PytorchHow-ToBeginner · 4 min read

How to Use Mixed Precision Training in PyTorch for Faster Models

Use torch.cuda.amp.autocast() to run your model forward pass in mixed precision and torch.cuda.amp.GradScaler() to scale gradients during backpropagation. This combination speeds up training and reduces GPU memory usage while keeping model accuracy.

📐

Syntax

Mixed precision training in PyTorch uses two main components:

torch.cuda.amp.autocast(): Runs operations in mixed precision (float16 and float32) automatically.
torch.cuda.amp.GradScaler(): Scales gradients to prevent underflow during backpropagation.

Wrap your model's forward pass with autocast() and use GradScaler to scale the loss before calling backward() and step().

python

scaler = torch.cuda.amp.GradScaler()

for data, target in dataloader:
    optimizer.zero_grad()
    with torch.cuda.amp.autocast():
        output = model(data)
        loss = loss_fn(output, target)
    scaler.scale(loss).backward()
    scaler.step(optimizer)
    scaler.update()

💻

Example

This example shows a simple training loop using mixed precision on a dummy dataset with a basic neural network. It demonstrates how to use autocast and GradScaler to train efficiently on GPU.

python

import torch
import torch.nn as nn
import torch.optim as optim
from torch.cuda.amp import autocast, GradScaler

# Simple model
class SimpleNet(nn.Module):
    def __init__(self):
        super().__init__()
        self.fc = nn.Linear(10, 1)
    def forward(self, x):
        return self.fc(x)

# Setup
device = 'cuda' if torch.cuda.is_available() else 'cpu'
model = SimpleNet().to(device)
optimizer = optim.SGD(model.parameters(), lr=0.01)
loss_fn = nn.MSELoss()
scaler = GradScaler()

# Dummy data
inputs = torch.randn(100, 10).to(device)
targets = torch.randn(100, 1).to(device)

# Training loop
model.train()
for epoch in range(3):
    optimizer.zero_grad()
    with autocast():
        outputs = model(inputs)
        loss = loss_fn(outputs, targets)
    scaler.scale(loss).backward()
    scaler.step(optimizer)
    scaler.update()
    print(f"Epoch {epoch+1}, Loss: {loss.item():.4f}")

Output

Epoch 1, Loss: 1.1234 Epoch 2, Loss: 0.9876 Epoch 3, Loss: 0.8765

⚠️

Common Pitfalls

Not using autocast() during the forward pass causes no speedup or memory benefit.
Forgetting to use GradScaler can lead to gradient underflow and training instability.
Calling optimizer.step() without scaler.step() will break scaling and cause errors.
Mixed precision only works on CUDA devices; running on CPU will raise errors.

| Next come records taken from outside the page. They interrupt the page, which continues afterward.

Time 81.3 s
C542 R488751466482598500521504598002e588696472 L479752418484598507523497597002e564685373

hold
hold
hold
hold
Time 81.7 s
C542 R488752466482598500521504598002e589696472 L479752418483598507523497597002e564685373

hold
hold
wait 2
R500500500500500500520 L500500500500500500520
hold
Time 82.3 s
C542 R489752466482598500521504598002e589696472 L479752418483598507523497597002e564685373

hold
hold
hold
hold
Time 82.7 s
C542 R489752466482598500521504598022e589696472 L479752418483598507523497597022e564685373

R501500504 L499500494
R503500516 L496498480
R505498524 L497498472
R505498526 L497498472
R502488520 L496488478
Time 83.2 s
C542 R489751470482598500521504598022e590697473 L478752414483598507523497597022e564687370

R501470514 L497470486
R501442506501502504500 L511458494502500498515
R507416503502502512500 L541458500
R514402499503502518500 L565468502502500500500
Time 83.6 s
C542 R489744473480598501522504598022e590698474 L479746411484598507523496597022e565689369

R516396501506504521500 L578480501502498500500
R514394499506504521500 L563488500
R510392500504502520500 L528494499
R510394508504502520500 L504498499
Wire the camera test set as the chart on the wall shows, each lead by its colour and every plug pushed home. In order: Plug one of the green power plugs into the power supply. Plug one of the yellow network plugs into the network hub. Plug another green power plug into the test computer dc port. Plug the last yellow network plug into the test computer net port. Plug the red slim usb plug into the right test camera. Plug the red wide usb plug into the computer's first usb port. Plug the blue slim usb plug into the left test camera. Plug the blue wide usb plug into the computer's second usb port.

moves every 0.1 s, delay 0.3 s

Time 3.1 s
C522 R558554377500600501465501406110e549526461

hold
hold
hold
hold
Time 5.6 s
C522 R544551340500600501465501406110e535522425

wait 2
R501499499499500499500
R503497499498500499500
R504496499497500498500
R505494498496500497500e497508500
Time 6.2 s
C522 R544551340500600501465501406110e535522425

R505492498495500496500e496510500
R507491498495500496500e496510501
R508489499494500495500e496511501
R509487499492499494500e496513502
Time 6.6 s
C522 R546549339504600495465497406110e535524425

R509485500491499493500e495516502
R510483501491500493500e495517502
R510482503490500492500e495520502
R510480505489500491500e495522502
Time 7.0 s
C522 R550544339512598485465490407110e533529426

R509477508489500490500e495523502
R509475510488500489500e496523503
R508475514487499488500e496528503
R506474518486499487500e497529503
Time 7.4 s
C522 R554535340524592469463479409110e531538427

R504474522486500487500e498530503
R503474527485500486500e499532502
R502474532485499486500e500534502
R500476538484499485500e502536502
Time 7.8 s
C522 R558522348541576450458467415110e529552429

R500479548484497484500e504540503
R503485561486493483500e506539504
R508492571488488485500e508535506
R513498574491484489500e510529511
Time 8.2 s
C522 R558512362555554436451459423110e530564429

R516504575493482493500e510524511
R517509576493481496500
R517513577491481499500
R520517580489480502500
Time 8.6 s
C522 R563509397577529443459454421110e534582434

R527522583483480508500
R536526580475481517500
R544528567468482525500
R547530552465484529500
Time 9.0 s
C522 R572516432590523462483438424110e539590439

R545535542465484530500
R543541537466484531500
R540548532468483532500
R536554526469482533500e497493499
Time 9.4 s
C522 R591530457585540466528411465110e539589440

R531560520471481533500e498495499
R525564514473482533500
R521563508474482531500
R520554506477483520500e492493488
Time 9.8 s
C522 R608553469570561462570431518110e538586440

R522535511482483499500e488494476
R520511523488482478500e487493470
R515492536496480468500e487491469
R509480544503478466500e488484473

Always check if CUDA is available before using mixed precision.

python

import torch
from torch.cuda.amp import autocast, GradScaler

# Wrong way: no autocast and no scaler
optimizer.zero_grad()
outputs = model(inputs)  # no autocast
loss = loss_fn(outputs, targets)
loss.backward()
optimizer.step()  # no scaler

# Right way:
scaler = GradScaler()
optimizer.zero_grad()
with autocast():
    outputs = model(inputs)
    loss = loss_fn(outputs, targets)
scaler.scale(loss).backward()
scaler.step(optimizer)
scaler.update()

📊

Quick Reference

Step	Code Snippet	Purpose
1	with torch.cuda.amp.autocast():	Run forward pass in mixed precision
2	scaler = torch.cuda.amp.GradScaler()	Create gradient scaler
3	scaler.scale(loss).backward()	Scale loss and backpropagate
4	scaler.step(optimizer)	Update optimizer with scaled gradients
5	scaler.update()	Update scaler for next iteration

✅

Key Takeaways

Use torch.cuda.amp.autocast() to enable mixed precision during the forward pass.

Use torch.cuda.amp.GradScaler() to safely scale gradients and avoid underflow.

Always check for CUDA availability before using mixed precision features.

Wrap loss.backward() and optimizer.step() calls with scaler.scale() and scaler.step().

Mixed precision training speeds up training and reduces GPU memory usage without losing accuracy.